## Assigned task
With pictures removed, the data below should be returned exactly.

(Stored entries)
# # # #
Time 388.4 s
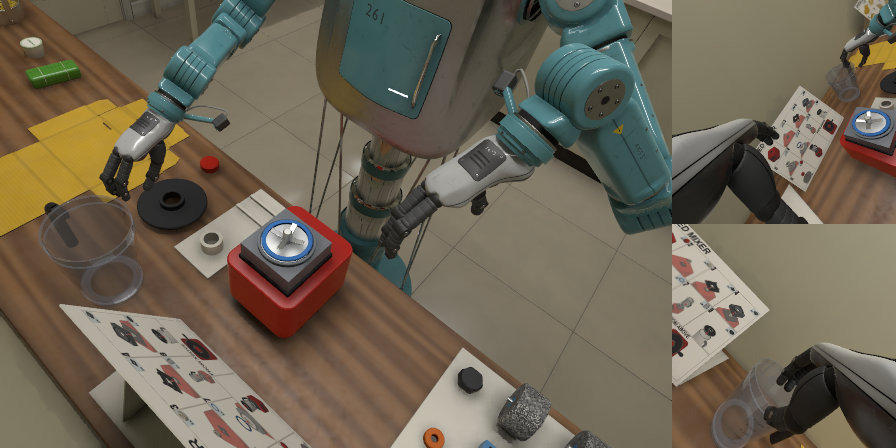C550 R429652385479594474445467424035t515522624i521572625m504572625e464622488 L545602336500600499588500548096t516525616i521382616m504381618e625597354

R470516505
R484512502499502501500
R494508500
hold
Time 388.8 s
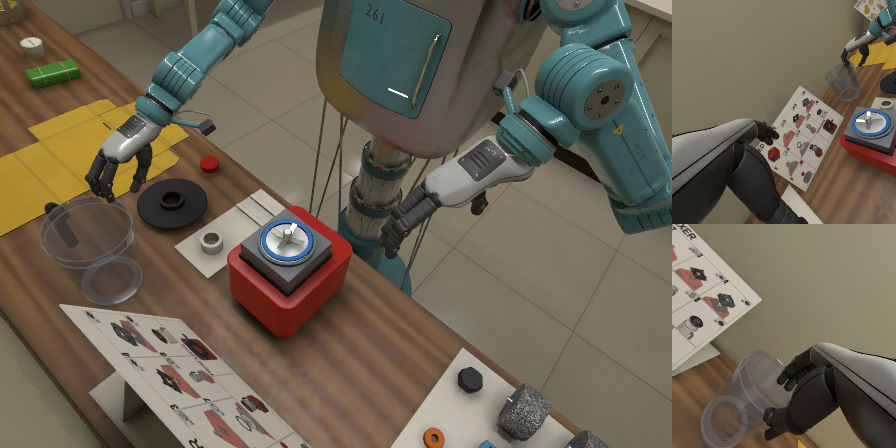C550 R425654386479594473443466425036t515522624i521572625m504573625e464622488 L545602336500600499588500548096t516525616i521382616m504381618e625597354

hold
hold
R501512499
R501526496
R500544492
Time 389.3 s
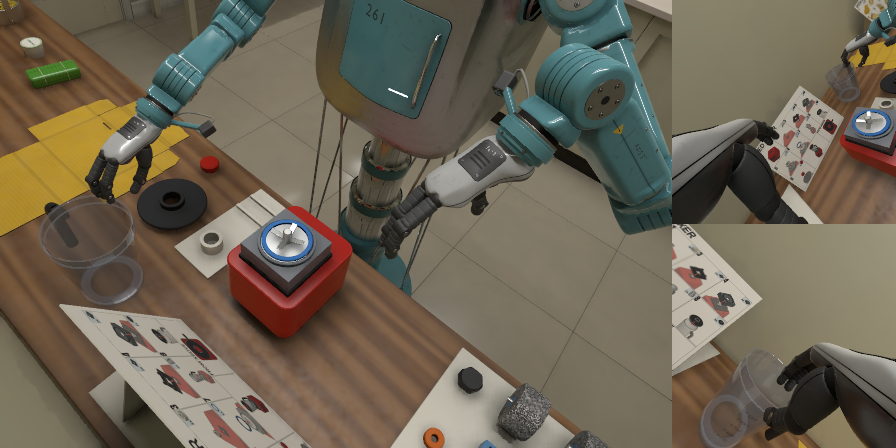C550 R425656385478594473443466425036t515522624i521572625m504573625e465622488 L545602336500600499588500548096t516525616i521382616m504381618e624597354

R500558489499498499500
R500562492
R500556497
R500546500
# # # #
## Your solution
Time 388.4 s
C550 R429652385479594474445467424035t515522624i521572625m504572625e464622488 L545602336500600499588500548096t516525616i521382616m504381618e625597354

R470516505
R484512502499502501500
R494508500
hold
Time 388.8 s
C550 R425654386479594473443466425036t515522624i521572625m504573625e464622488 L545602336500600499588500548096t516525616i521382616m504381618e625597354

hold
hold
R501512499
R501526496
R500544492
Time 389.3 s
C550 R425656385478594473443466425036t515522624i521572625m504573625e465622488 L545602336500600499588500548096t516525616i521382616m504381618e624597354

R500558489499498499500
R500562492
R500556497
R500546500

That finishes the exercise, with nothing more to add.